USER_ID_FIELD: session_id
ITEM_ID_FIELD: item_id
TIME_FIELD: timestamp
NEG_PREFIX: neg_
ITEM_LIST_LENGTH_FIELD: item_length
LIST_SUFFIX: _list
MAX_ITEM_LIST_LENGTH: 20
POSITION_FIELD: position_id
load_col:
  inter: [session_id, item_id, timestamp]
user_inter_num_interval: "[5,inf)"
item_inter_num_interval: "[5,inf)"

# training and evaluation
epochs: 500
train_batch_size: 4096
eval_batch_size: 2048
valid_metric: MRR@10
eval_args:
  split: {'LS':"valid_and_test"}
  mode: full
  order: TO
neg_sampling: ~

# model
embedding_size: 64 

Other parameters (including model parameters) are default value.

NOTE :

  1. For FPMC and TransRec model, neg_sampling should be {'uniform': 1} .

  2. For SASRecF, GRU4RecF and FDSA, load_col should as below:

load_col:
   inter: [session_id, item_id, timestamp]
   item: [item_id, item_category]
  1. For KSR and GRU4RecKG, you should prepare pretrained knowledge graph embedding.

3)Yelp dataset:

Time and memory cost on Yelp dataset:

Method Training Time (sec/epoch) Evaluation Time (sec/epoch) GPU Memory (GB)
Improved GRU-Rec 16.52 0.66 3.34
SASRec 54.92 0.90 5.82
NARM 19.35 0.79 3.26
FPMC 11.44 0.58 0.76
STAMP 9.97 0.59 2.76
Caser 1105.96 2.02 3.21
NextItNet 413.43 5.57 5.73
TransRec - - CUDA out of memory
S3Rec - - CUDA out of memory
GRU4RecF 62,41 1.32 7.36
SASRecF 86.20 1.42 6.12
BERT4Rec - - CUDA out of memory
FDSA 133.52 1.87 9.19
SRGNN 1165.06 30.35 3.41
GCSAN 1112.46 29.84 4.67
KSR - - -
GRU4RecKG - - -
LightSANs 58.46 0.83 5.08

Config file of Yelp dataset:

# dataset config
field_separator: "\t"
seq_separator: " "
USER_ID_FIELD: user_id
ITEM_ID_FIELD: business_id
RATING_FIELD: stars
TIME_FIELD: date
NEG_PREFIX: neg_
ITEM_LIST_LENGTH_FIELD: item_length
LIST_SUFFIX: _list
MAX_ITEM_LIST_LENGTH: 50
POSITION_FIELD: position_id
load_col:
  inter: [user_id, business_id, stars, date]
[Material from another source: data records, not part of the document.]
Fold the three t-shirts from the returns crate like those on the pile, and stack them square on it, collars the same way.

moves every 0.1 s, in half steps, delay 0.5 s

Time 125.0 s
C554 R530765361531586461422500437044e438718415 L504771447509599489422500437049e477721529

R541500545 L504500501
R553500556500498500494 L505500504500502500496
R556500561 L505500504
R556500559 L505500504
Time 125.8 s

user_inter_num_interval: "[15,inf)"
item_inter_num_interval: "[15,inf)"
val_interval:
  stars: "[3,inf)"

# training and evaluation
epochs: 500
train_batch_size: 4096
eval_batch_size: 512
valid_metric: MRR@10
eval_args:
  split: {'LS':"valid_and_test"}
  order: TO
neg_sampling: ~

# model
embedding_size: 64

Other parameters (including model parameters) are default value.

NOTE :

  1. For FPMC and TransRec model, neg_sampling should be {'uniform': 1} .
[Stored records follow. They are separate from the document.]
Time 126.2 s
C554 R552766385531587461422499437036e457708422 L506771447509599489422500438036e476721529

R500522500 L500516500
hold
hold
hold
  2. For SASRecF, GRU4RecF and FDSA, load_col should as below:

load_col:
  inter: [user_id, business_id, stars, date]
  item: [business_id, categories]
  1. For KSR and GRU4RecKG, you should prepare pretrained knowledge graph embedding.